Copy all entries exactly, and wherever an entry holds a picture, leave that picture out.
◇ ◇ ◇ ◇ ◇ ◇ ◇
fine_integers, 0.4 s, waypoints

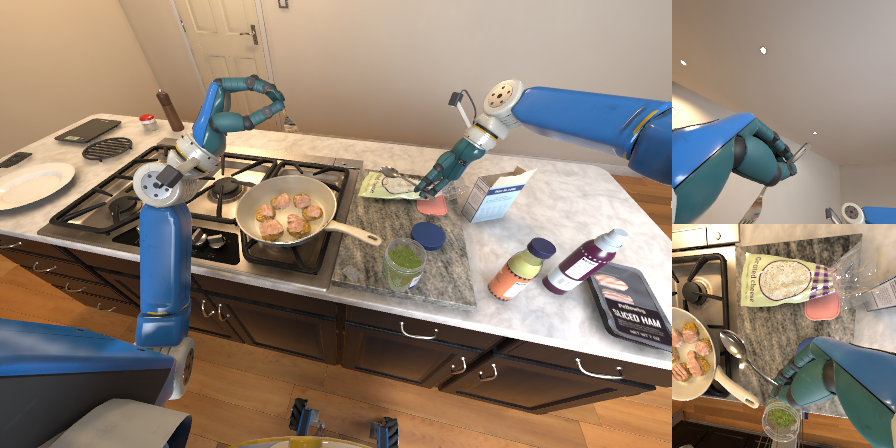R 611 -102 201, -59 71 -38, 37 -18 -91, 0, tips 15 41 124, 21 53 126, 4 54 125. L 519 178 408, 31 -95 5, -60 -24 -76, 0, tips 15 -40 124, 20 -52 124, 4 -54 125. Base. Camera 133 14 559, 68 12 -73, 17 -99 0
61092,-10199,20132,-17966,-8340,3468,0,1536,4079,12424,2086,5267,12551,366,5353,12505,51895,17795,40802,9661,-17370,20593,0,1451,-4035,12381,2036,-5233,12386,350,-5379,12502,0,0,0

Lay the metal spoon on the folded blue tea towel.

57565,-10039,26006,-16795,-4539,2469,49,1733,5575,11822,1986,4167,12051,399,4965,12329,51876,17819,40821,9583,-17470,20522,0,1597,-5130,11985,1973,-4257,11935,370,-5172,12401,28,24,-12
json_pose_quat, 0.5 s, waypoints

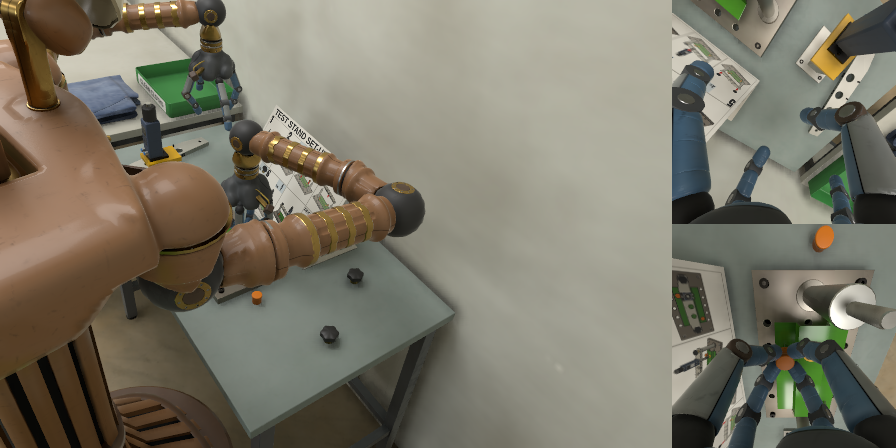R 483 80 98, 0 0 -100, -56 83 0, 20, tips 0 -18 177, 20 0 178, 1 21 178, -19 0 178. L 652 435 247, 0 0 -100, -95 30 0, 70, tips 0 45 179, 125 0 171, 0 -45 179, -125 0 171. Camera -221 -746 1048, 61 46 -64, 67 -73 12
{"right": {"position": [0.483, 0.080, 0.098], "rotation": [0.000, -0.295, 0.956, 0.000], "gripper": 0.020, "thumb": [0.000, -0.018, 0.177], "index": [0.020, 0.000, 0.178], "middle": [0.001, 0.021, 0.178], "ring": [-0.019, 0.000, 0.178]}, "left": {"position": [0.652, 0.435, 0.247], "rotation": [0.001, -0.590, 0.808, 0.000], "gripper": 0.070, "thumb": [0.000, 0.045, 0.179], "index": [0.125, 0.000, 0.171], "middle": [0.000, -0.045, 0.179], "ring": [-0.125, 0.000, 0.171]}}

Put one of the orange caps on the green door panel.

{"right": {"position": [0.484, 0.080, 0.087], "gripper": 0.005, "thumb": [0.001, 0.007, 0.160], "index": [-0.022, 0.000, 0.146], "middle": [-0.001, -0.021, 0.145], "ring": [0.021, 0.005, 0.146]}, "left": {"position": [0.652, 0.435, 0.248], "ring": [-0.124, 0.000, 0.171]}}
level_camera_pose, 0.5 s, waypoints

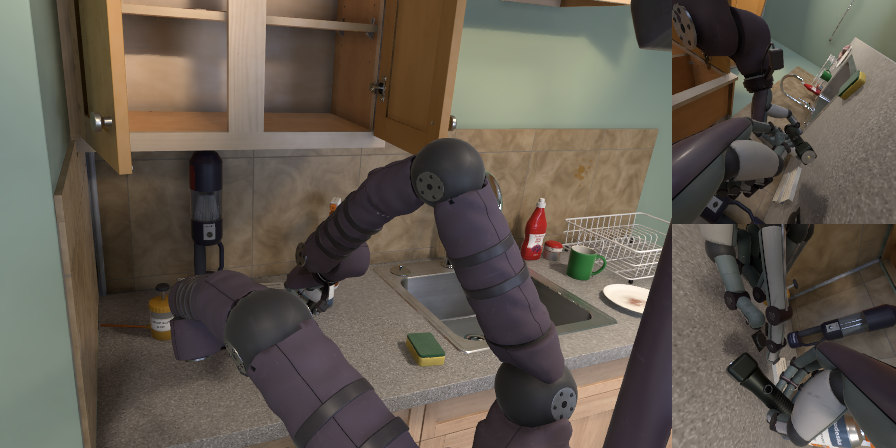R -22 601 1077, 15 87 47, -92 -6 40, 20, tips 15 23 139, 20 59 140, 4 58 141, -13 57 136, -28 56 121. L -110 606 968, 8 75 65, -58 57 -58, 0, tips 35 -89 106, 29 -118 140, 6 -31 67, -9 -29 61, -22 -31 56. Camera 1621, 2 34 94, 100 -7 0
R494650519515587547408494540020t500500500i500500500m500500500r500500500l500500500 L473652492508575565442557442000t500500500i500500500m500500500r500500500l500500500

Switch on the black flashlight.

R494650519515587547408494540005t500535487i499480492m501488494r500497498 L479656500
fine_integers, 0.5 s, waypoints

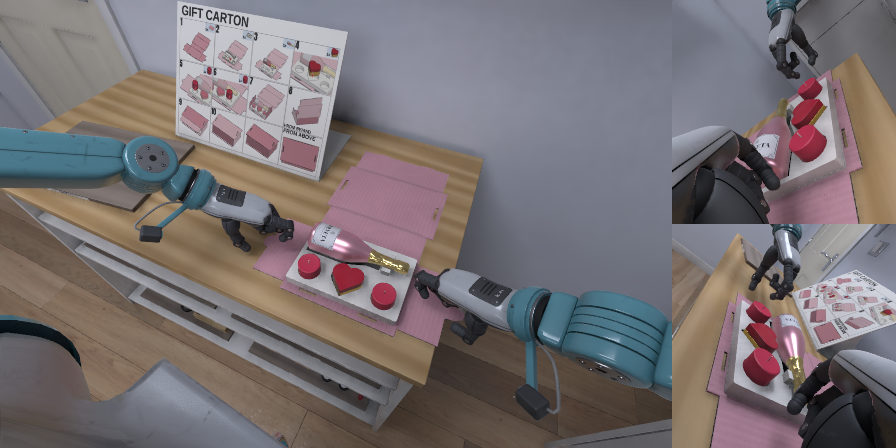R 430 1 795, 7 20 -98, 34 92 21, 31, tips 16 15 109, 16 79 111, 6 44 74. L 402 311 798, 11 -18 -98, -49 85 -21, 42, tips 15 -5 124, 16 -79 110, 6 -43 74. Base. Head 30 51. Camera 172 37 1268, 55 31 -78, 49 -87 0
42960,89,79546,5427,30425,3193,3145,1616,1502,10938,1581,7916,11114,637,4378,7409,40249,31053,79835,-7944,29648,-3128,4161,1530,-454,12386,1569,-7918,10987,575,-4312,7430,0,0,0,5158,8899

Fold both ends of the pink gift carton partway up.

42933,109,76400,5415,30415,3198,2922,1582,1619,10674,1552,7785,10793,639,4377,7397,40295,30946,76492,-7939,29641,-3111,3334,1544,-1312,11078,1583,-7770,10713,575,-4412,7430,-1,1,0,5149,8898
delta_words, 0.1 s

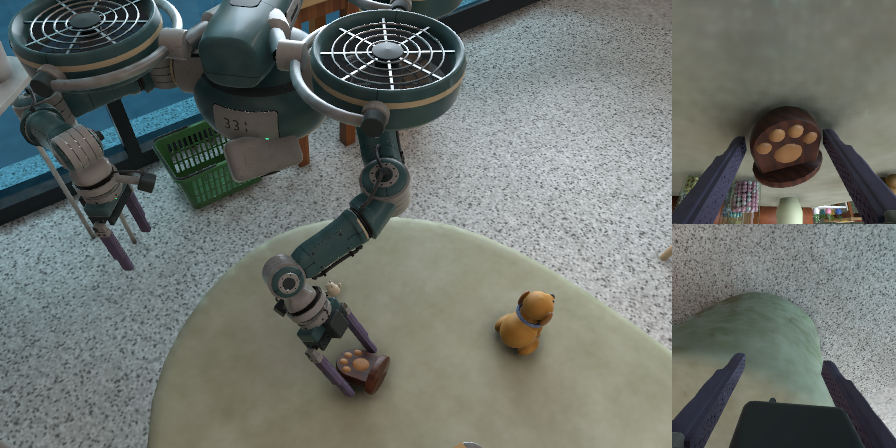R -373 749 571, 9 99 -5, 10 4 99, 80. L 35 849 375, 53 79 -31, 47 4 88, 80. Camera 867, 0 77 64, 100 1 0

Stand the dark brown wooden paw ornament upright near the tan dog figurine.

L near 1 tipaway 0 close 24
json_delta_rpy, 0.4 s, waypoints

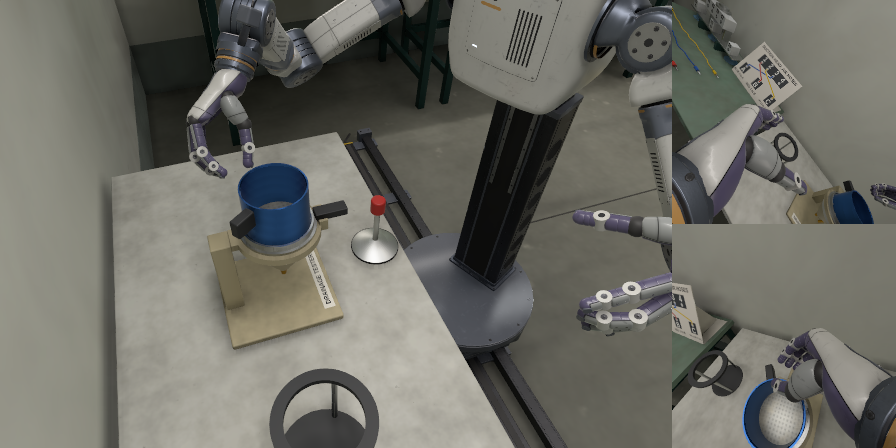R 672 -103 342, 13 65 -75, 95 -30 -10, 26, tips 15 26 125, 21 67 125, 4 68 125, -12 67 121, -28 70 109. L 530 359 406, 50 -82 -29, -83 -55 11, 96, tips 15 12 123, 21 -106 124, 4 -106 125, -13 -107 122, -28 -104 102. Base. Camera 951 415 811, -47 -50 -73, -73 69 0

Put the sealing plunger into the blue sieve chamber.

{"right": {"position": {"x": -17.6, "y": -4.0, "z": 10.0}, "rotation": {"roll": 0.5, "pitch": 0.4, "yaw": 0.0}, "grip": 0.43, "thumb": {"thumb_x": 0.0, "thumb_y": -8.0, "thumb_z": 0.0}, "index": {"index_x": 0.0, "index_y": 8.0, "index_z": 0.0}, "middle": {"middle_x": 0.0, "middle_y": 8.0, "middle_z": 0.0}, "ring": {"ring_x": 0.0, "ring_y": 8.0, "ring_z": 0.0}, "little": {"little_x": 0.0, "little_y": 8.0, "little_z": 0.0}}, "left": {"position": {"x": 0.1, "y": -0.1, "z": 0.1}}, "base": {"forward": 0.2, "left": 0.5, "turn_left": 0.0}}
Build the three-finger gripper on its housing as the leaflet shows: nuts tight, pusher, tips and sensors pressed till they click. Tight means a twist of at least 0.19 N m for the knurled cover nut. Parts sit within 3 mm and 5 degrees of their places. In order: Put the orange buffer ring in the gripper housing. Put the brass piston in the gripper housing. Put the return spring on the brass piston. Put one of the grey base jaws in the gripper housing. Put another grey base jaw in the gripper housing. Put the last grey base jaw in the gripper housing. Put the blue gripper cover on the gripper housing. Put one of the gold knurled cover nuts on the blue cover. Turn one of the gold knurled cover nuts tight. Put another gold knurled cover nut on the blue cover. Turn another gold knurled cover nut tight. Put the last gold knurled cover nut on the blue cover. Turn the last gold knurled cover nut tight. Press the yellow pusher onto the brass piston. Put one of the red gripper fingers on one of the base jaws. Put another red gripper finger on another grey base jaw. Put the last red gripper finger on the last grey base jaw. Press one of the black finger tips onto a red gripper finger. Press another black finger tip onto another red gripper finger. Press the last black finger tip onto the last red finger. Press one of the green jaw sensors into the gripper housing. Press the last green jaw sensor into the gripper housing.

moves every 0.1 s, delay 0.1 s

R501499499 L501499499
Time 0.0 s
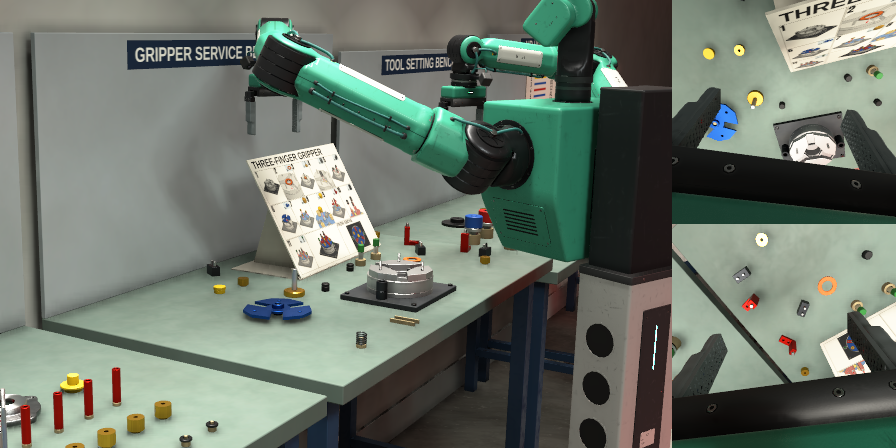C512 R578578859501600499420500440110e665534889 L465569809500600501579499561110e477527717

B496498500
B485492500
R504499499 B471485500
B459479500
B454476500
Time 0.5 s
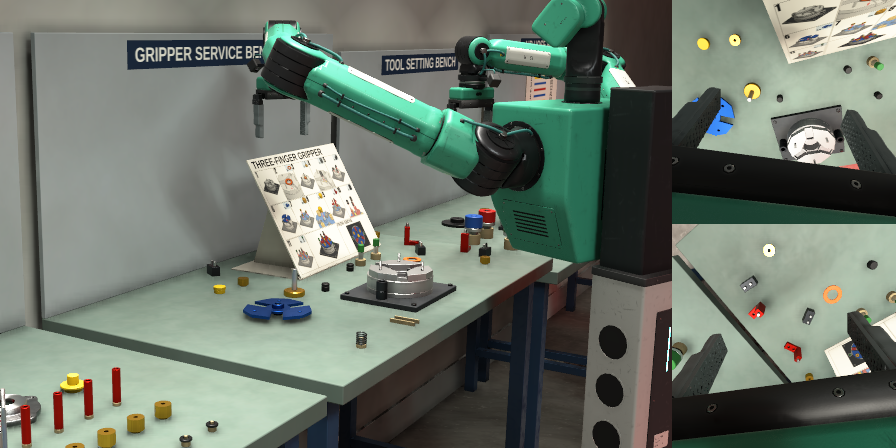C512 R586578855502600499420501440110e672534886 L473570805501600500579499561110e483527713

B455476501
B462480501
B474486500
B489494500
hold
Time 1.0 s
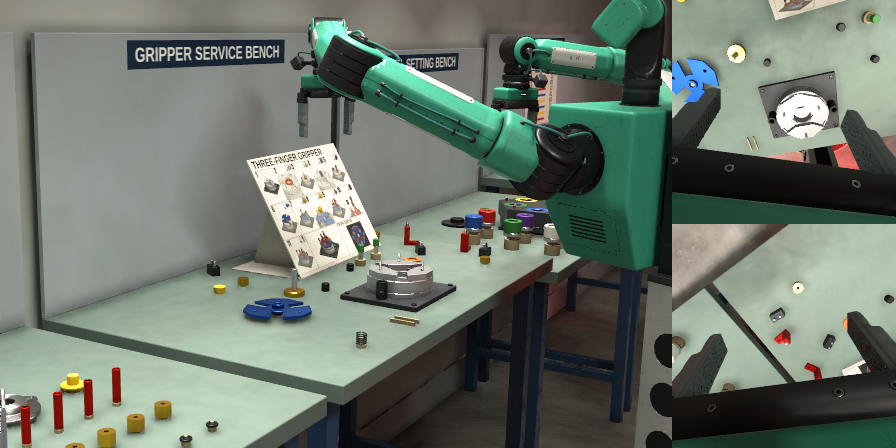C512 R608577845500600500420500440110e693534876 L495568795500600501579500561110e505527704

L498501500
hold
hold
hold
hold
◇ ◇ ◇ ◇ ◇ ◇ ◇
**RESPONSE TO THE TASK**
fine_integers, 0.4 s, waypoints

R 611 -102 201, -59 71 -38, 37 -18 -91, 0, tips 15 41 124, 21 53 126, 4 54 125. L 519 178 408, 31 -95 5, -60 -24 -76, 0, tips 15 -40 124, 20 -52 124, 4 -54 125. Base. Camera 133 14 559, 68 12 -73, 17 -99 0
61092,-10199,20132,-17966,-8340,3468,0,1536,4079,12424,2086,5267,12551,366,5353,12505,51895,17795,40802,9661,-17370,20593,0,1451,-4035,12381,2036,-5233,12386,350,-5379,12502,0,0,0

Lay the metal spoon on the folded blue tea towel.

57565,-10039,26006,-16795,-4539,2469,49,1733,5575,11822,1986,4167,12051,399,4965,12329,51876,17819,40821,9583,-17470,20522,0,1597,-5130,11985,1973,-4257,11935,370,-5172,12401,28,24,-12
json_pose_quat, 0.5 s, waypoints

R 483 80 98, 0 0 -100, -56 83 0, 20, tips 0 -18 177, 20 0 178, 1 21 178, -19 0 178. L 652 435 247, 0 0 -100, -95 30 0, 70, tips 0 45 179, 125 0 171, 0 -45 179, -125 0 171. Camera -221 -746 1048, 61 46 -64, 67 -73 12
{"right": {"position": [0.483, 0.080, 0.098], "rotation": [0.000, -0.295, 0.956, 0.000], "gripper": 0.020, "thumb": [0.000, -0.018, 0.177], "index": [0.020, 0.000, 0.178], "middle": [0.001, 0.021, 0.178], "ring": [-0.019, 0.000, 0.178]}, "left": {"position": [0.652, 0.435, 0.247], "rotation": [0.001, -0.590, 0.808, 0.000], "gripper": 0.070, "thumb": [0.000, 0.045, 0.179], "index": [0.125, 0.000, 0.171], "middle": [0.000, -0.045, 0.179], "ring": [-0.125, 0.000, 0.171]}}

Put one of the orange caps on the green door panel.

{"right": {"position": [0.484, 0.080, 0.087], "gripper": 0.005, "thumb": [0.001, 0.007, 0.160], "index": [-0.022, 0.000, 0.146], "middle": [-0.001, -0.021, 0.145], "ring": [0.021, 0.005, 0.146]}, "left": {"position": [0.652, 0.435, 0.248], "ring": [-0.124, 0.000, 0.171]}}
level_camera_pose, 0.5 s, waypoints

R -22 601 1077, 15 87 47, -92 -6 40, 20, tips 15 23 139, 20 59 140, 4 58 141, -13 57 136, -28 56 121. L -110 606 968, 8 75 65, -58 57 -58, 0, tips 35 -89 106, 29 -118 140, 6 -31 67, -9 -29 61, -22 -31 56. Camera 1621, 2 34 94, 100 -7 0
R494650519515587547408494540020t500500500i500500500m500500500r500500500l500500500 L473652492508575565442557442000t500500500i500500500m500500500r500500500l500500500

Switch on the black flashlight.

R494650519515587547408494540005t500535487i499480492m501488494r500497498 L479656500
fine_integers, 0.5 s, waypoints

R 430 1 795, 7 20 -98, 34 92 21, 31, tips 16 15 109, 16 79 111, 6 44 74. L 402 311 798, 11 -18 -98, -49 85 -21, 42, tips 15 -5 124, 16 -79 110, 6 -43 74. Base. Head 30 51. Camera 172 37 1268, 55 31 -78, 49 -87 0
42960,89,79546,5427,30425,3193,3145,1616,1502,10938,1581,7916,11114,637,4378,7409,40249,31053,79835,-7944,29648,-3128,4161,1530,-454,12386,1569,-7918,10987,575,-4312,7430,0,0,0,5158,8899

Fold both ends of the pink gift carton partway up.

42933,109,76400,5415,30415,3198,2922,1582,1619,10674,1552,7785,10793,639,4377,7397,40295,30946,76492,-7939,29641,-3111,3334,1544,-1312,11078,1583,-7770,10713,575,-4412,7430,-1,1,0,5149,8898
delta_words, 0.1 s

R -373 749 571, 9 99 -5, 10 4 99, 80. L 35 849 375, 53 79 -31, 47 4 88, 80. Camera 867, 0 77 64, 100 1 0

Stand the dark brown wooden paw ornament upright near the tan dog figurine.

L near 1 tipaway 0 close 24
json_delta_rpy, 0.4 s, waypoints

R 672 -103 342, 13 65 -75, 95 -30 -10, 26, tips 15 26 125, 21 67 125, 4 68 125, -12 67 121, -28 70 109. L 530 359 406, 50 -82 -29, -83 -55 11, 96, tips 15 12 123, 21 -106 124, 4 -106 125, -13 -107 122, -28 -104 102. Base. Camera 951 415 811, -47 -50 -73, -73 69 0

Put the sealing plunger into the blue sieve chamber.

{"right": {"position": {"x": -17.6, "y": -4.0, "z": 10.0}, "rotation": {"roll": 0.5, "pitch": 0.4, "yaw": 0.0}, "grip": 0.43, "thumb": {"thumb_x": 0.0, "thumb_y": -8.0, "thumb_z": 0.0}, "index": {"index_x": 0.0, "index_y": 8.0, "index_z": 0.0}, "middle": {"middle_x": 0.0, "middle_y": 8.0, "middle_z": 0.0}, "ring": {"ring_x": 0.0, "ring_y": 8.0, "ring_z": 0.0}, "little": {"little_x": 0.0, "little_y": 8.0, "little_z": 0.0}}, "left": {"position": {"x": 0.1, "y": -0.1, "z": 0.1}}, "base": {"forward": 0.2, "left": 0.5, "turn_left": 0.0}}
Build the three-finger gripper on its housing as the leaflet shows: nuts tight, pusher, tips and sensors pressed till they click. Tight means a twist of at least 0.19 N m for the knurled cover nut. Parts sit within 3 mm and 5 degrees of their places. In order: Put the orange buffer ring in the gripper housing. Put the brass piston in the gripper housing. Put the return spring on the brass piston. Put one of the grey base jaws in the gripper housing. Put another grey base jaw in the gripper housing. Put the last grey base jaw in the gripper housing. Put the blue gripper cover on the gripper housing. Put one of the gold knurled cover nuts on the blue cover. Turn one of the gold knurled cover nuts tight. Put another gold knurled cover nut on the blue cover. Turn another gold knurled cover nut tight. Put the last gold knurled cover nut on the blue cover. Turn the last gold knurled cover nut tight. Press the yellow pusher onto the brass piston. Put one of the red gripper fingers on one of the base jaws. Put another red gripper finger on another grey base jaw. Put the last red gripper finger on the last grey base jaw. Press one of the black finger tips onto a red gripper finger. Press another black finger tip onto another red gripper finger. Press the last black finger tip onto the last red finger. Press one of the green jaw sensors into the gripper housing. Press the last green jaw sensor into the gripper housing.

moves every 0.1 s, delay 0.1 s

R501499499 L501499499
Time 0.0 s
C512 R578578859501600499420500440110e665534889 L465569809500600501579499561110e477527717

B496498500
B485492500
R504499499 B471485500
B459479500
B454476500
Time 0.5 s
C512 R586578855502600499420501440110e672534886 L473570805501600500579499561110e483527713

B455476501
B462480501
B474486500
B489494500
hold
Time 1.0 s
C512 R608577845500600500420500440110e693534876 L495568795500600501579500561110e505527704

L498501500
hold
hold
hold
hold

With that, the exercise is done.